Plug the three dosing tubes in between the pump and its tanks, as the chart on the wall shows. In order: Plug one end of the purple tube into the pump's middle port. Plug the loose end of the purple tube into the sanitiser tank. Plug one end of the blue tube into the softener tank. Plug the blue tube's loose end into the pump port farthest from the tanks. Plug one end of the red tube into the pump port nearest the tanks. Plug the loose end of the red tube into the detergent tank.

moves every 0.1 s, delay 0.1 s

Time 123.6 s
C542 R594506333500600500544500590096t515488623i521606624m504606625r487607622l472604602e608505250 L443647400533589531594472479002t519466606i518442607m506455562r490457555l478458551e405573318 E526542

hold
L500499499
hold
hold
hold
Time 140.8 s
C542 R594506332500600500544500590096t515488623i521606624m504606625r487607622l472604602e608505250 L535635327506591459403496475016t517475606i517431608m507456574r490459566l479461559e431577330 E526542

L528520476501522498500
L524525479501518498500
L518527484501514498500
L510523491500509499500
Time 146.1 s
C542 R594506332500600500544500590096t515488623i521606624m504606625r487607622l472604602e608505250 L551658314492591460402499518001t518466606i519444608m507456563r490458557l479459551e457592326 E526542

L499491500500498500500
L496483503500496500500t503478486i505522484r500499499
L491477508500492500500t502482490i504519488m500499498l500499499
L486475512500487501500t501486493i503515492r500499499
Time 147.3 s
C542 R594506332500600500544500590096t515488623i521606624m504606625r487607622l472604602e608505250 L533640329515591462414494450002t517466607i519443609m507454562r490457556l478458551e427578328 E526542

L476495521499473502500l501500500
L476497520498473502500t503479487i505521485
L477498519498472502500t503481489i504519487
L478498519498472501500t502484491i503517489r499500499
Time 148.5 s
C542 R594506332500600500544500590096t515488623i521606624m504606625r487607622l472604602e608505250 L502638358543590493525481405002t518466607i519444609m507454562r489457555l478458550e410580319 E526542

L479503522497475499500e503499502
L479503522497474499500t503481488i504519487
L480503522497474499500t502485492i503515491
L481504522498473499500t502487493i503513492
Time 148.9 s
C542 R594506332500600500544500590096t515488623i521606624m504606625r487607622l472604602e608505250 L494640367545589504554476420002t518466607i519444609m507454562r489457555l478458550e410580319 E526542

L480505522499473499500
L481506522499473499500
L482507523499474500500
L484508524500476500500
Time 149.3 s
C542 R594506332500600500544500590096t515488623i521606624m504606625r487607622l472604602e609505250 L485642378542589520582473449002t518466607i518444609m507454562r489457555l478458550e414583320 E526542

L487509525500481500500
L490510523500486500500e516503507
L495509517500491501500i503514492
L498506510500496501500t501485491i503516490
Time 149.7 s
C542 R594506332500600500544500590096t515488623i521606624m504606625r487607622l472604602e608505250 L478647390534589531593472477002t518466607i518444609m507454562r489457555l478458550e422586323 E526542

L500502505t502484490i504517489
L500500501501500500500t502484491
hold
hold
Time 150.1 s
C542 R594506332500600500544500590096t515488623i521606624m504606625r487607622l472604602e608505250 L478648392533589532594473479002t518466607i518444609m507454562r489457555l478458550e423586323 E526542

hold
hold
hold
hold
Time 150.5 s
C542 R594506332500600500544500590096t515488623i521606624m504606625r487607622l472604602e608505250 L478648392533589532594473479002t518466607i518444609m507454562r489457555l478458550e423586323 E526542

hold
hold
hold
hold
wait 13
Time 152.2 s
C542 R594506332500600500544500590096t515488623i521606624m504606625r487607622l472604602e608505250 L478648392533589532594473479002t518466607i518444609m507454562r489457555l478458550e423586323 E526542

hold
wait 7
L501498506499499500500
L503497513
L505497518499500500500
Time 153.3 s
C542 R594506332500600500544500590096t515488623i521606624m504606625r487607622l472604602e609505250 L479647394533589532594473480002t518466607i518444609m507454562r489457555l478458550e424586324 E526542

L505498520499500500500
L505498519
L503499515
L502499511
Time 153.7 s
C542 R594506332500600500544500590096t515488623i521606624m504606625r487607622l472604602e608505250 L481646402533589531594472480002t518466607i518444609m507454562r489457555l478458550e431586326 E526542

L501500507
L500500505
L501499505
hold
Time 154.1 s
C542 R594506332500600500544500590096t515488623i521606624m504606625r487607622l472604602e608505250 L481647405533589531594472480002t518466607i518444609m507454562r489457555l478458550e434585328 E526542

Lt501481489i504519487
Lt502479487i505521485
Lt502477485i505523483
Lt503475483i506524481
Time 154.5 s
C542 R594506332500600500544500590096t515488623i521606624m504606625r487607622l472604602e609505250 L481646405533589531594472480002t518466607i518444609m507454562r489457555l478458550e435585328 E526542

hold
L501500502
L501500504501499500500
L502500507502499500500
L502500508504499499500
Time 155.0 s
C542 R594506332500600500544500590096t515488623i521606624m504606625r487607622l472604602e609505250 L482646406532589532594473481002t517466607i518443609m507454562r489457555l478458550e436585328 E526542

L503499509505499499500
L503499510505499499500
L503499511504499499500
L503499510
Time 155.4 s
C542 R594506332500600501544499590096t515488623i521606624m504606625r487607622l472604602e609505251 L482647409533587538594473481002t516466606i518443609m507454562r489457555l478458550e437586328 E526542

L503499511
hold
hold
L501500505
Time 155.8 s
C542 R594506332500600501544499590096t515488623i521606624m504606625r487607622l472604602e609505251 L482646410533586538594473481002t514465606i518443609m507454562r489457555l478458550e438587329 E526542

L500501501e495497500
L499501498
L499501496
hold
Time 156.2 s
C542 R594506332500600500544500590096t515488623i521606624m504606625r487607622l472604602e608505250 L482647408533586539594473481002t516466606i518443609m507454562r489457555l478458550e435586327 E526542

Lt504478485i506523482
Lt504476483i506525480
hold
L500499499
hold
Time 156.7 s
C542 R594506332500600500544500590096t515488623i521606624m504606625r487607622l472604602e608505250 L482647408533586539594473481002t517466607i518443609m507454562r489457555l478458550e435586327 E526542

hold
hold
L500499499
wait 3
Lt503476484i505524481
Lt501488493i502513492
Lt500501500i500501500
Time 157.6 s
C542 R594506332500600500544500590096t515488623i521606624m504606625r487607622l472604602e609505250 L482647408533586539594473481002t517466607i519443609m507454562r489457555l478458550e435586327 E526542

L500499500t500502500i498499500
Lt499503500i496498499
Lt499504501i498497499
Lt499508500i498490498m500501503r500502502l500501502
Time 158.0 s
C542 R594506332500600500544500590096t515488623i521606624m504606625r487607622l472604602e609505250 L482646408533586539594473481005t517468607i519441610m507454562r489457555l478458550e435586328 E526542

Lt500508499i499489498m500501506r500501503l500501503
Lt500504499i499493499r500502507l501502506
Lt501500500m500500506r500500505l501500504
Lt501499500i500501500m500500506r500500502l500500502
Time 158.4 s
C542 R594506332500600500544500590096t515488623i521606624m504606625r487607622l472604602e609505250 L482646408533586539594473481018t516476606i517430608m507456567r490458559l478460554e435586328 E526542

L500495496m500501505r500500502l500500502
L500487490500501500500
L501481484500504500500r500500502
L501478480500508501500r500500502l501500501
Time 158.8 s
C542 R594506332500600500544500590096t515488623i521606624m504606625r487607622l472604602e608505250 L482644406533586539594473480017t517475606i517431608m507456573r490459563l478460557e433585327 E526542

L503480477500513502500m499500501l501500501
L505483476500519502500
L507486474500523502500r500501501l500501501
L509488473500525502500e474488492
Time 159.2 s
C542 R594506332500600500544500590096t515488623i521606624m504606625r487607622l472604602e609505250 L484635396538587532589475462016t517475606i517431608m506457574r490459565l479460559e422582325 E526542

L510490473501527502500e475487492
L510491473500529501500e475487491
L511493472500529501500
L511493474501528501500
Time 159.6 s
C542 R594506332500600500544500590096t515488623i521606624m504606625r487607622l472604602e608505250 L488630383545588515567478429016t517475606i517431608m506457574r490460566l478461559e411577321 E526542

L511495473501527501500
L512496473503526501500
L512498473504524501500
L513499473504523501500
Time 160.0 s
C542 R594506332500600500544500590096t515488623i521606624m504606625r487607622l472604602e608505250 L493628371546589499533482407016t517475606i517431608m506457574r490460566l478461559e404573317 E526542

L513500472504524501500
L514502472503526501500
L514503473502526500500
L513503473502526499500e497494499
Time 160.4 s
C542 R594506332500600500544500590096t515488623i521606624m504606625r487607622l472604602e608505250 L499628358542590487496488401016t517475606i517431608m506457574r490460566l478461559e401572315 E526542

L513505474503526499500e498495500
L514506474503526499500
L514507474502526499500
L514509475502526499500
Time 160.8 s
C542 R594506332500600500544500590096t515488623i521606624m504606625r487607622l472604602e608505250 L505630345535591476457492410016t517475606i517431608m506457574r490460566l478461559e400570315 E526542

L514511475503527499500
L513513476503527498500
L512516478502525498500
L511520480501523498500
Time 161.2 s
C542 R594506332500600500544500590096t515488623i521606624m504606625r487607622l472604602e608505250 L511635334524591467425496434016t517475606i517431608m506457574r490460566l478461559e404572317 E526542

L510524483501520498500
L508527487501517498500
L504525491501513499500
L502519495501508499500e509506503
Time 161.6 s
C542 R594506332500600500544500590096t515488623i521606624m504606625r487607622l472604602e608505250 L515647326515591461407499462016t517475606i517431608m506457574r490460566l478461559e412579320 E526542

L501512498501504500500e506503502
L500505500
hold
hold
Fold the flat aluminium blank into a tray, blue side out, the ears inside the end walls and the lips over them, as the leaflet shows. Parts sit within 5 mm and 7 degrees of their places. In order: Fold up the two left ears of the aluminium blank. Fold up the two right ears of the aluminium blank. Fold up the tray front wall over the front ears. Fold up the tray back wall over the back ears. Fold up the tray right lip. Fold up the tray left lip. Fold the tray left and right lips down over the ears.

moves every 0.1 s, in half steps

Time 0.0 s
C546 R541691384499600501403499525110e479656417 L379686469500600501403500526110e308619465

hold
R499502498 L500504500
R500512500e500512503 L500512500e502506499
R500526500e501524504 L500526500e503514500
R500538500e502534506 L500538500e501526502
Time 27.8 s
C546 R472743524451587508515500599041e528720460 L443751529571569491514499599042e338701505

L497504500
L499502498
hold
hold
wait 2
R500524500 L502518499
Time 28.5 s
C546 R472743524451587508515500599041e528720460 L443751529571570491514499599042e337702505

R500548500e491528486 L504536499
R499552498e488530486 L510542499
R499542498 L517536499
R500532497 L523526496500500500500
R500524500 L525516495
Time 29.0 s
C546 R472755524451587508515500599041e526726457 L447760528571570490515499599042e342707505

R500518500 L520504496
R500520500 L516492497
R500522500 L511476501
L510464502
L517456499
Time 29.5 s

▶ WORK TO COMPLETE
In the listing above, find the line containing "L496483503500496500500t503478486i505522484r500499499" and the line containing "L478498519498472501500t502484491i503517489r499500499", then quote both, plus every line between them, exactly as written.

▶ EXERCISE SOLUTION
L496483503500496500500t503478486i505522484r500499499
L491477508500492500500t502482490i504519488m500499498l500499499
L486475512500487501500t501486493i503515492r500499499
Time 147.3 s
C542 R594506332500600500544500590096t515488623i521606624m504606625r487607622l472604602e608505250 L533640329515591462414494450002t517466607i519443609m507454562r490457556l478458551e427578328 E526542

L476495521499473502500l501500500
L476497520498473502500t503479487i505521485
L477498519498472502500t503481489i504519487
L478498519498472501500t502484491i503517489r499500499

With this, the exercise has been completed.